Selanjutnya Bozo dkk. (dalam Andarini & Fatma, 2013), menyatakan dukungan
sosial dapat melindungi individu dari gangguan kesehatan mental. Dukungan sosial
tersebut dapat diperoleh dari anggota keluarga, teman sebaya, anggota kelompok,
institusi setempat, dan lingkungan sekitar.
Berdasarkan pernyataan para ahli tersebut, dapat disimpulkan bahwa
dukungan sosial seperti dukungan sosial teman sebaya memiliki hubungan dengan
prokrastinasi akademik. Hal tersebut juga didukung oleh penelitian yang dilakukan
oleh Pradinata dan Susilo (2016), yang menemukan hubungan negatif yang
signifikan antara dukungan sosial teman sebaya dengan prokrastinasi akademik.
Karena dengan adanya dukungan sosial teman sebaya, mahasiswa akan menerima
dukungan emosional yang meliputi ungkapan empati, kepedulian, dan perhatian,
dukungan penghargaan, bantuan secara langsung, dan dukungan informatif seperti
nasehat, petunjuk dan umpan balik. Hal-hal tersebut dapat menghadirkan perasaan
positif secara emosional, membuat mahasiswa merasa dicintai dan dihargai, serta
membuat mahasiswa merasa yakin terhadap kemampuannya sehingga dapat
membantu mahasiswa menghindari prokrastinasi akademik.
E. Hipotesis
Hipotesis yang diajukan dalam penelitian ini terbagi menjadi satu hipotesis
mayor dan dua hipotesis minor.
41
Hipotesis mayor :
1. Terdapat hubungan antara regulasi diri dan dukungan sosial teman sebaya
secara bersama-sama dengan prokrastinasi akademik dalam menyelesaikan
skripsi.
Hipotesis minor :
2. Terdapat hubungan negatif antara regulasi diri dengan prokrastinasi akademik.
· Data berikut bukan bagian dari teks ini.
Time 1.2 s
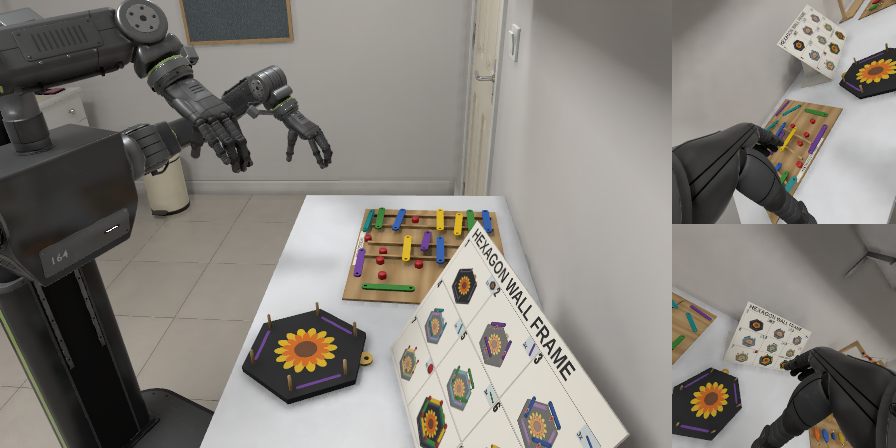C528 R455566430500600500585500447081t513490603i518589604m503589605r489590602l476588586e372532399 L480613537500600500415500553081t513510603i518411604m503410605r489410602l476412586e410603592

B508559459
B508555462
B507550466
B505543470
Yang artinya semakin tinggi tingkat regulasi diri maka semakin rendah tingkat
prokrastinasi akademik. Sebaliknya, semakin rendah tingkat regulasi diri maka
semakin tinggi tingkat prokrastinasi akademik.
3. Terdapat hubungan negatif antara dukungan sosial teman sebaya dengan
prokrastinasi akademik. Yang artinya semakin tinggi tingkat dukungan sosial
teman sebaya maka semakin rendah tingkat prokrastinasi akademik.
Sebaliknya, semakin rendah tingkat dukungan sosial teman sebaya maka
semakin tinggi tingkat prokrastinasi akademik.